Saturday, October 15, 2005

Trabalhos de casa

Abro a porta da rua e sou apanhada pelo nevoeiro. Estamos em meados de Outubro mas aqui no Minho o nevoeiro é frequente logo pela manhã.

Aponto o comando para o meu Fiat Uno velho de tinta a cair aos bocados. Apesar do seu aspecto zombi cumpre a sua função, levando-me fielmente de casa para o trabalho e fazendo depois o percurso inverso.

Entro no carro. Dou à ignição. Acendo as luzes. Já na auto estrada atento às setas que me indicam a cidade do Porto. A determinada altura viro para Esposende. Passo a ponte velha de Fão. A trepidação provocada pelas suas frequentes lombas desmancha-me sempre a posição do retrovisor.

Antes do cemitério pleno de jazigos austeros viro para uma estrada única com casas de um lado e do outro, caixas de fósforos quase sempre de uma porta e duas janelas. Reduzo o andamento para não chocar com nenhuma bicicleta ou motoreta que surge repentina de caminhos paralelos. Ultrapasso o tractor do José Manuel. É a mãe que o transporta todos os dias de manhã para a escola indo de seguida para o campo.

Chego à escola. O cheiro a estrume dos campos cultivados invade o ar. Vejo o Marco António na sua bicicleta , carregando sempre um pendura com ele. Cabeça no ar. Bom coração. Conquistas os teus amigos com as boleias. Apesar dos valentes castigos traduzidos em tabuadas a multiplicar pelo número de vezes da minha vontade caprichosa de professora pode tudo, dizes-me sempre “bom dia professôara” com o melhor sorriso do mundo. Sua cabeça de vento. Fizeste o trabalho? Fiz sim, professôara.

Tenho andado sempre pelos bairros economica e socialmente carenciados de Lisboa. Pretos e ciganos na sua maioria. È a segunda vez que tenho uma turma só de miúdos brancos, de primeiro e de terceiro anos limpos sem osso, sem repetências.
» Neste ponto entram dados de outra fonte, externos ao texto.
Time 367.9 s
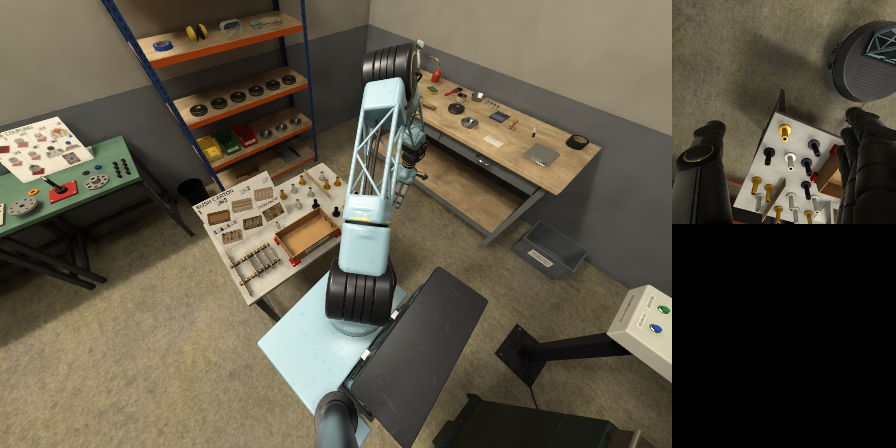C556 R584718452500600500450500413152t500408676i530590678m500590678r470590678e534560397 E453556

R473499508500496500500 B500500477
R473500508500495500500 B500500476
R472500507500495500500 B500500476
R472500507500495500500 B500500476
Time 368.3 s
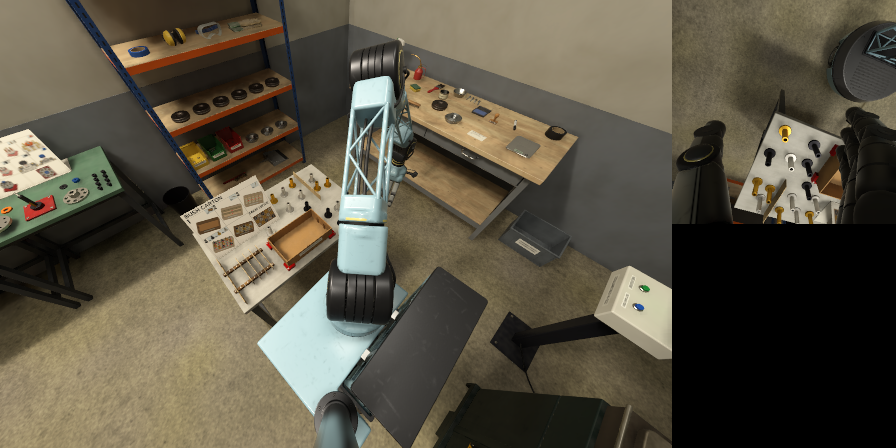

Pelas nove horas em ponto os miúdos formam fila à porta da sala, esperando a minha ordem para entrar. E começa o dia: chamada, data no quadro, abrir cadernos para ver quem fez o dever de casa.

Passo nas primeiras mesas. Marco vistos a vermelho, contrariando as psicologias de alguns pedagogos que dizem que a referida cor desmotiva a aprendizagem dos petizes, traumatizando-os para toda a vida. Chego à vez da miuda de tranças que herdou o nome da avó materna: Modesta

- Professôara… num fiz os debiêres, doía-me a barriga.
- E agora dói-te?
- Nãoe. Já passoue.
- Então fazes no intervalo.

Modesta e os outros espantam-se pela ineficácia da desculpa, percebendo que rapidamente terão de arranjar outras. Filipe também não fez os trabalhos.

- Porque não fizeste?
- Fui ajudar a minha ábó a cortar milho para as bacas. Num consegui fazer. - A terminação “er” enche-lhe a cavidade bucal.

Fico num dilema. Privar a Modesta do intervalo pela desculpa esfarrapada e não privar o Filipe pela ajuda prestada… bom! Penso com os meus botões, por hoje o castigo mantém-se, é a minha malvada dignidade que está em jogo, amanhã não usarei o intervalo como punição se tiver de punir.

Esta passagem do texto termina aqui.